2 am in lafayette by sorce

coffee and caramel and milk, but with oakmoss underneath that keeps it from becoming sticky. there’s something about this that feels like being awake when you shouldn’t be. the witching hour. the sweetness is there, but it’s softened by something green and slightly textured. it feels intimate. like the smell left on your sweater after sitting too long in a dim café with the lights low.

bois corsé by diptyque

this is coffee stripped back and made dry. sandalwood, tonka, cedar. it smells like espresso beans sitting on a wooden counter. less milk, more structure. there’s warmth, but it’s controlled. not sugary, not playful. it feels composed. if you like the smell of ground coffee before water hits it, or the faint bitterness in the air of a specialty shop before it opens, this captures that mood.

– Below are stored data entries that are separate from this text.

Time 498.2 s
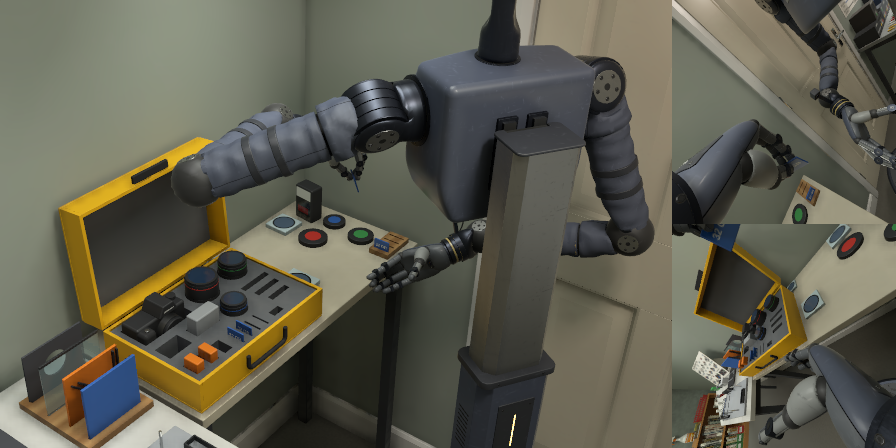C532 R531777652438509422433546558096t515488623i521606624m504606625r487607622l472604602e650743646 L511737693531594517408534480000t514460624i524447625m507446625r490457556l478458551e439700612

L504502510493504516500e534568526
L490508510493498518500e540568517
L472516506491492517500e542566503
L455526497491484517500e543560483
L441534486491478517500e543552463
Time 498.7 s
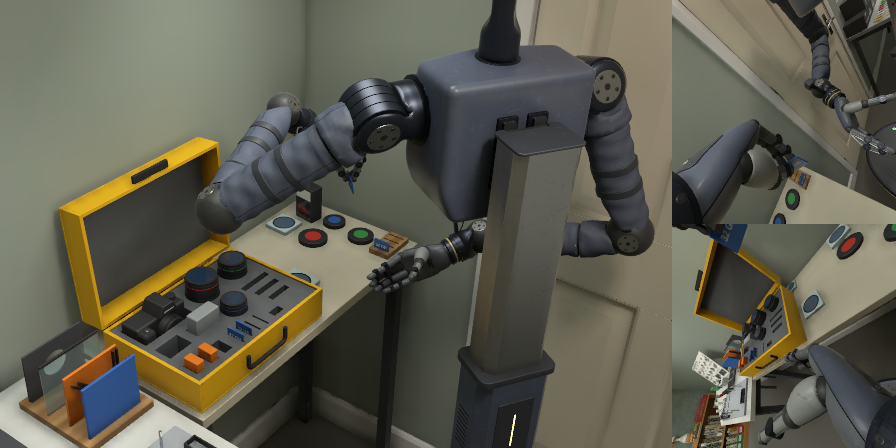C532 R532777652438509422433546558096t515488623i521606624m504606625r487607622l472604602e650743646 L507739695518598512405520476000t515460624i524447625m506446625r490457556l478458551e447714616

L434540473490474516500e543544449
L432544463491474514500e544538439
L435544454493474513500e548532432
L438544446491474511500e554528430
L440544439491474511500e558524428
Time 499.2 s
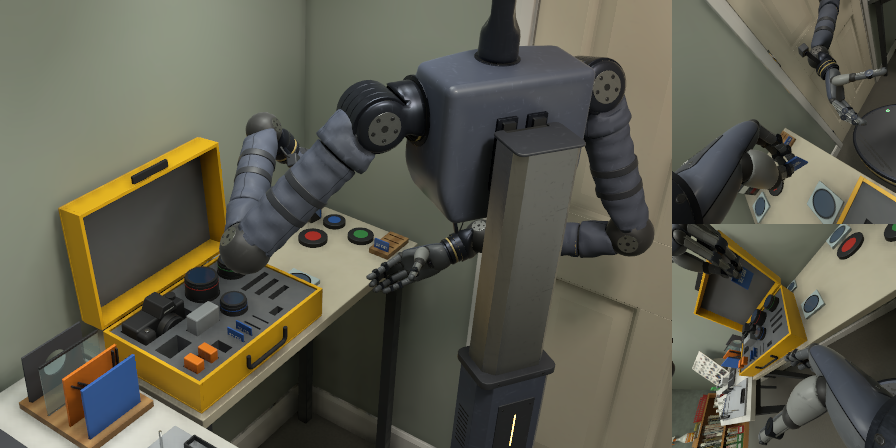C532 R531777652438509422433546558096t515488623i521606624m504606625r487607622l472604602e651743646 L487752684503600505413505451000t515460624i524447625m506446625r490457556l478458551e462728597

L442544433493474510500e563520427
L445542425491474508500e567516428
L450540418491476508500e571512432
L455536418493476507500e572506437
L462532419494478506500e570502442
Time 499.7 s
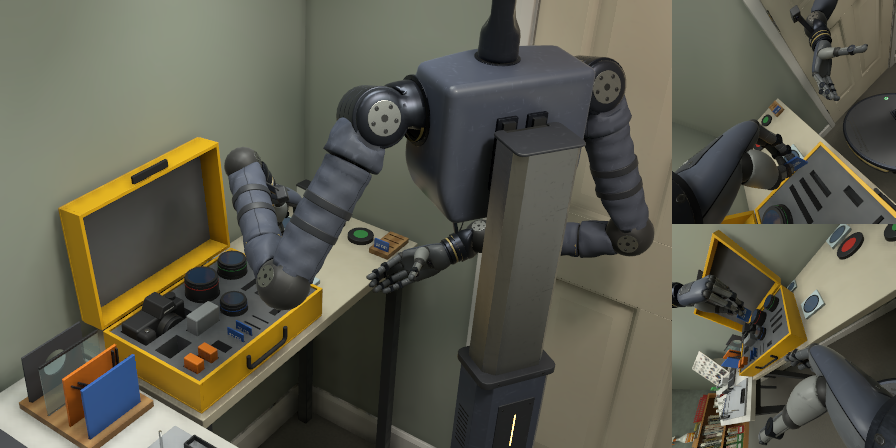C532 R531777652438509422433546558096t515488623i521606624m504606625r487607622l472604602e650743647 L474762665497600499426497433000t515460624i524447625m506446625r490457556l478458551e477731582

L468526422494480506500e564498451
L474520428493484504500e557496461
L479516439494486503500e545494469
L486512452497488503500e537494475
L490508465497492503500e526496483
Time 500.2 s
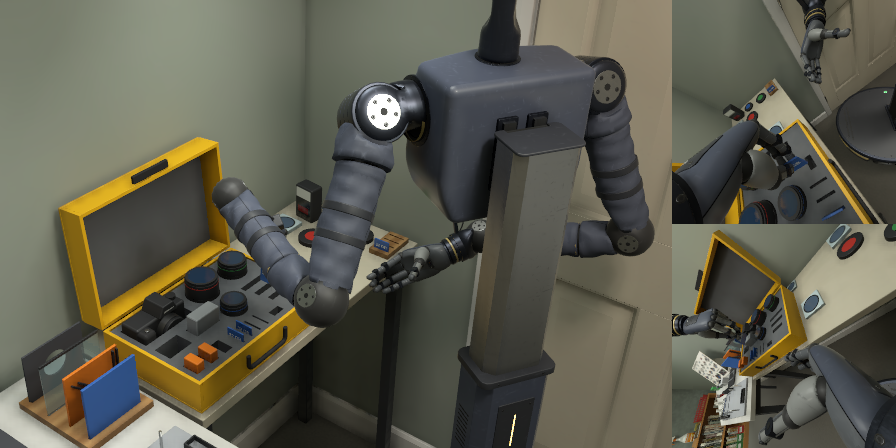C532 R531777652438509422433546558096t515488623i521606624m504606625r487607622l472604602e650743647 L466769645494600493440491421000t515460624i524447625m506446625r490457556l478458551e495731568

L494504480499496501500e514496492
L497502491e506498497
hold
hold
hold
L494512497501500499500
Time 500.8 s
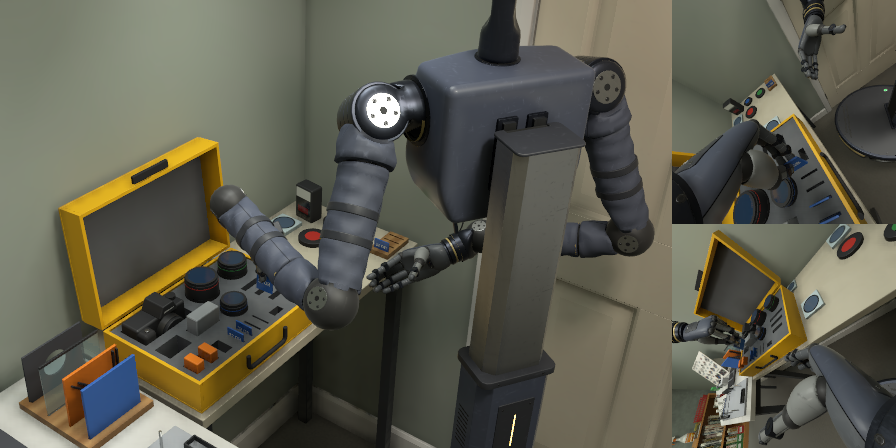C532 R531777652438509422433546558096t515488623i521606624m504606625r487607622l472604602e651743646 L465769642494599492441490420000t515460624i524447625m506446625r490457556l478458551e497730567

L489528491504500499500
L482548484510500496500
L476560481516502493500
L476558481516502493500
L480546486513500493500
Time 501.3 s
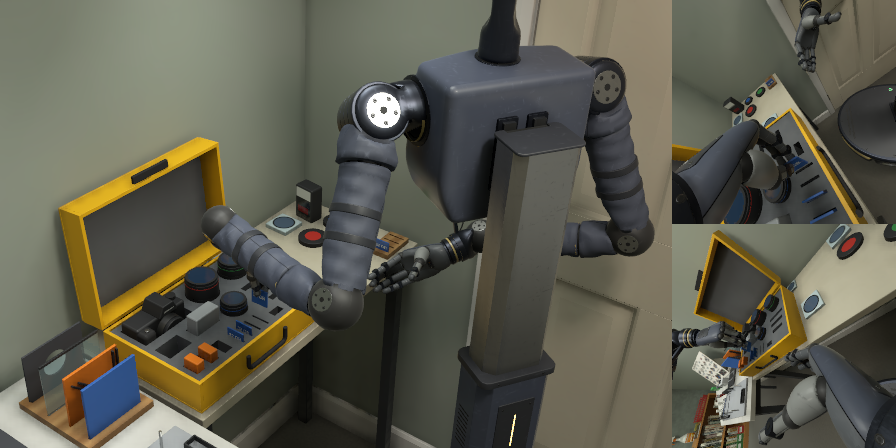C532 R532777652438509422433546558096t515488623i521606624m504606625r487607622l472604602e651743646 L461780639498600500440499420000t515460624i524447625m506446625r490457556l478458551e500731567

vietnamese coffee by d’annam

condensed milk and dark chocolate with coffee running through it, but there’s a brightness that keeps it from collapsing into pure sweetness. something slightly floral, almost green, lifts it. it really does evoke vietnamese coffee. strong, thick, layered. this one feels nostalgic and specific. it smells like metal filters dripping slowly over glass, like heat pressing in from outside.

awake by akro

coffee with cardamom and a sharp citrus edge. there’s an energy to this. it doesn’t linger in creaminess. it feels brisk, almost electric at first. the vetiver underneath keeps it dry and grounded. this is morning coffee before you’ve said anything to anyone.

coffea by jil sander

this is a cleaner interpretation. coffee sits in the center, but aldehydes and orris make it feel airy rather than heavy. there’s something slightly abstract about it. like the idea of coffee rather than the literal drink. peruvian balsam adds warmth without turning it sugary. this is for someone who wants coffee as texture, not as dessert.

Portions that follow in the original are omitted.